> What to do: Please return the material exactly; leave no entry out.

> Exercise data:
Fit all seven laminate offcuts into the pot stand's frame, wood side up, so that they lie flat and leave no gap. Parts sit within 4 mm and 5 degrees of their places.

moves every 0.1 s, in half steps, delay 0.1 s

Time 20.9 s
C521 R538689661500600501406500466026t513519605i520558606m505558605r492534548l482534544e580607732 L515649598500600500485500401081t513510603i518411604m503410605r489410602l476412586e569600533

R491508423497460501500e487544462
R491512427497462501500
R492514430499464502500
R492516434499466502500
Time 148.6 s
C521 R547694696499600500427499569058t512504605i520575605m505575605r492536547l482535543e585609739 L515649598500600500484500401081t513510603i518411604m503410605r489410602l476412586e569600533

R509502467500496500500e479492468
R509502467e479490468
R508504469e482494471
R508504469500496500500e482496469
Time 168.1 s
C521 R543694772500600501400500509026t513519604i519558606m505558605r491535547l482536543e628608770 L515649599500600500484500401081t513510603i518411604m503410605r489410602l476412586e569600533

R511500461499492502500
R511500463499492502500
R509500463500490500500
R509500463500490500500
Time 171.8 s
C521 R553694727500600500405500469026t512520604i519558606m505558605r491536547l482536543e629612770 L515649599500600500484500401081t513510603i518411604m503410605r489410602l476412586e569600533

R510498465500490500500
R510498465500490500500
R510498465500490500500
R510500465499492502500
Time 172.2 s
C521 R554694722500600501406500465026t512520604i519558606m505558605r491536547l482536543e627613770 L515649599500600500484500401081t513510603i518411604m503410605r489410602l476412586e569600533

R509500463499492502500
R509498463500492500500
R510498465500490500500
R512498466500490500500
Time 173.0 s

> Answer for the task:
Fit all seven laminate offcuts into the pot stand's frame, wood side up, so that they lie flat and leave no gap. Parts sit within 4 mm and 5 degrees of their places.

moves every 0.1 s, in half steps, delay 0.1 s

Time 20.9 s
C521 R538689661500600501406500466026t513519605i520558606m505558605r492534548l482534544e580607732 L515649598500600500485500401081t513510603i518411604m503410605r489410602l476412586e569600533

R491508423497460501500e487544462
R491512427497462501500
R492514430499464502500
R492516434499466502500
Time 148.6 s
C521 R547694696499600500427499569058t512504605i520575605m505575605r492536547l482535543e585609739 L515649598500600500484500401081t513510603i518411604m503410605r489410602l476412586e569600533

R509502467500496500500e479492468
R509502467e479490468
R508504469e482494471
R508504469500496500500e482496469
Time 168.1 s
C521 R543694772500600501400500509026t513519604i519558606m505558605r491535547l482536543e628608770 L515649599500600500484500401081t513510603i518411604m503410605r489410602l476412586e569600533

R511500461499492502500
R511500463499492502500
R509500463500490500500
R509500463500490500500
Time 171.8 s
C521 R553694727500600500405500469026t512520604i519558606m505558605r491536547l482536543e629612770 L515649599500600500484500401081t513510603i518411604m503410605r489410602l476412586e569600533

R510498465500490500500
R510498465500490500500
R510498465500490500500
R510500465499492502500
Time 172.2 s
C521 R554694722500600501406500465026t512520604i519558606m505558605r491536547l482536543e627613770 L515649599500600500484500401081t513510603i518411604m503410605r489410602l476412586e569600533

R509500463499492502500
R509498463500492500500
R510498465500490500500
R512498466500490500500
Time 173.0 s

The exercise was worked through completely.